La représentation corticale précoce des stimuli visuels, auditifs et somato-sensitifs est située dans le néo-cortex unimodal. Au contraire, celle des sens gustatifs et olfactifs est située dans le cortex limbique et para-limbique. Ces dernières régions sont considérées comme importantes dans les processus émotionnels et dans la composante affective des stimuli externes. Cependant, bien que de nombreuses études sur les mécanismes de récompense chez l’ animal soient basées sur les aliments, la composante affective et de motivation pour les aliments reste peu explorée. Dans cette étude l’ activité cérébrale induite par la composante affective des aliments a été étudiée par scanographie PET (Positive Electron Tomography) lors de l’ ingestion de chocolat au-delà du seuil de satiété. Ainsi, les modifications du flux sanguin cérébral pouvaient être attribuées à l’ effet de récompense, puisque à la fois le stimulus sensoriel et la prise alimentaire étaient constants.

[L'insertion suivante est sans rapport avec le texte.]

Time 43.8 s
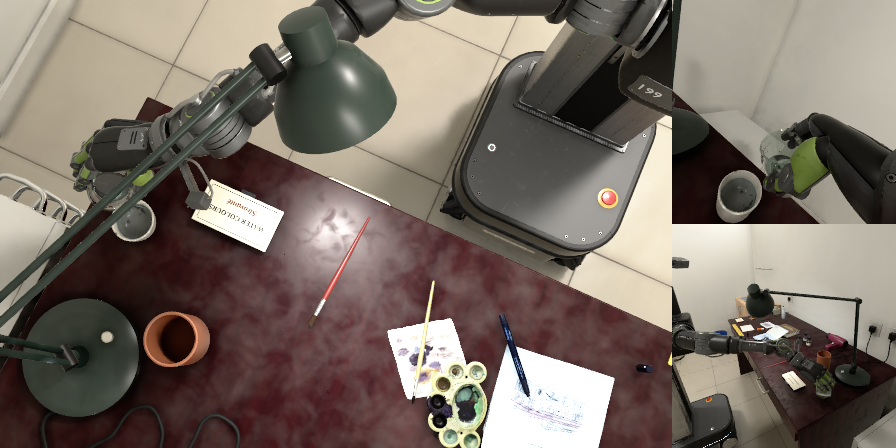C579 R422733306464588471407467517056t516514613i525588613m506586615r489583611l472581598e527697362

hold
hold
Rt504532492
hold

Lors du début de l’ expérience, le fait de prendre du chocolat était en phase avec la motivation des volontaires, mais alors que la satiété était dépassée, le fait de prendre ce chocolat devenait contraire à la motivation. Dans cette expérience, le même geste était donc soit une récompense soit une punition ! Le fait de prendre du chocolat conduisait à une implication différente des régions limbiques néo-corticales ou chémo-sensibles lorsque les volontaires étaient très motivés pour en prendre ou au contraire motivés pour ne pas en prendre. Cette dissociation fonctionnelle était particulièrement nette dans le cortex orbito-frontal (OFC), le flux sanguin diminuant dans l’ OFC médian et augmentait dans l’ OFC latéral lorsque le valeur de récompense du chocolat devenait une aversion. Ce qui indique qu’ il peut y avoir une ségrégation de la représentation neuronale de la récompense et de la punition dans ces régions. Ces résultats suggèrent que deux systèmes de motivation sensoriels distincts co-existent : l’ un gouvernant les attitudes d’ attirance et l’ autre celles d’ évitement.

 

Changes in brain activity related to eating chocolate: from pleasure to aversion. Small DM, Zatorre RJ, Dagher A, Evans AC, Jones-Gotman M. Brain, 2001, 124 : 1720-33.